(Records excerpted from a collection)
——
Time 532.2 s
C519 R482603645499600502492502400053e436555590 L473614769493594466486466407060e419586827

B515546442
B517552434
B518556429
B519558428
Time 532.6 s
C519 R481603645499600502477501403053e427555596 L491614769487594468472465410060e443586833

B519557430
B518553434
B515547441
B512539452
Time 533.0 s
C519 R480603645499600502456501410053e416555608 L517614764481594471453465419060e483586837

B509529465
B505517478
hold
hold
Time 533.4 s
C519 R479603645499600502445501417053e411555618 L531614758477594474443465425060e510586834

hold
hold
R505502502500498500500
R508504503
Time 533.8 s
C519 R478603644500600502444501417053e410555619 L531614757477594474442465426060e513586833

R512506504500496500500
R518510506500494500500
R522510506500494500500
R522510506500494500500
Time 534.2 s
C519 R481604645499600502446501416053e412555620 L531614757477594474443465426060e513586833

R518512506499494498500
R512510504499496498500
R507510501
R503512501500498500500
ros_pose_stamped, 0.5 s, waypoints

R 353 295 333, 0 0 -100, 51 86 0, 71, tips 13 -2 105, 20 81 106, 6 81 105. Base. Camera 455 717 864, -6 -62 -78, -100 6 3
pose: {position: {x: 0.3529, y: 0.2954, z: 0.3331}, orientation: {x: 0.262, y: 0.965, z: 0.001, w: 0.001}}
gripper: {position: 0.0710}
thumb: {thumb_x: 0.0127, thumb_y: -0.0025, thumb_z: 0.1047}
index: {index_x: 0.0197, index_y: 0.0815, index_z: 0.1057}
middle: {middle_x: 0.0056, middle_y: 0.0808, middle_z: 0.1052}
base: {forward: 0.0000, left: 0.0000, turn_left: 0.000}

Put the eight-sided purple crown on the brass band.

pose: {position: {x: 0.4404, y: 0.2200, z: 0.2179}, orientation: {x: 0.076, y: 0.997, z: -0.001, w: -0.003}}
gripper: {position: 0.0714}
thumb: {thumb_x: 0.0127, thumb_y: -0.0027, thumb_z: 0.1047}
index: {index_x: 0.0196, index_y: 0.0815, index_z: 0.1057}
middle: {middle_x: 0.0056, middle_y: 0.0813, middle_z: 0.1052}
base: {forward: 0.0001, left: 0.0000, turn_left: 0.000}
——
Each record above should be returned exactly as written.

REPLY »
Time 532.2 s
C519 R482603645499600502492502400053e436555590 L473614769493594466486466407060e419586827

B515546442
B517552434
B518556429
B519558428
Time 532.6 s
C519 R481603645499600502477501403053e427555596 L491614769487594468472465410060e443586833

B519557430
B518553434
B515547441
B512539452
Time 533.0 s
C519 R480603645499600502456501410053e416555608 L517614764481594471453465419060e483586837

B509529465
B505517478
hold
hold
Time 533.4 s
C519 R479603645499600502445501417053e411555618 L531614758477594474443465425060e510586834

hold
hold
R505502502500498500500
R508504503
Time 533.8 s
C519 R478603644500600502444501417053e410555619 L531614757477594474442465426060e513586833

R512506504500496500500
R518510506500494500500
R522510506500494500500
R522510506500494500500
Time 534.2 s
C519 R481604645499600502446501416053e412555620 L531614757477594474443465426060e513586833

R518512506499494498500
R512510504499496498500
R507510501
R503512501500498500500
ros_pose_stamped, 0.5 s, waypoints

R 353 295 333, 0 0 -100, 51 86 0, 71, tips 13 -2 105, 20 81 106, 6 81 105. Base. Camera 455 717 864, -6 -62 -78, -100 6 3
pose: {position: {x: 0.3529, y: 0.2954, z: 0.3331}, orientation: {x: 0.262, y: 0.965, z: 0.001, w: 0.001}}
gripper: {position: 0.0710}
thumb: {thumb_x: 0.0127, thumb_y: -0.0025, thumb_z: 0.1047}
index: {index_x: 0.0197, index_y: 0.0815, index_z: 0.1057}
middle: {middle_x: 0.0056, middle_y: 0.0808, middle_z: 0.1052}
base: {forward: 0.0000, left: 0.0000, turn_left: 0.000}

Put the eight-sided purple crown on the brass band.

pose: {position: {x: 0.4404, y: 0.2200, z: 0.2179}, orientation: {x: 0.076, y: 0.997, z: -0.001, w: -0.003}}
gripper: {position: 0.0714}
thumb: {thumb_x: 0.0127, thumb_y: -0.0027, thumb_z: 0.1047}
index: {index_x: 0.0196, index_y: 0.0815, index_z: 0.1057}
middle: {middle_x: 0.0056, middle_y: 0.0813, middle_z: 0.1052}
base: {forward: 0.0001, left: 0.0000, turn_left: 0.000}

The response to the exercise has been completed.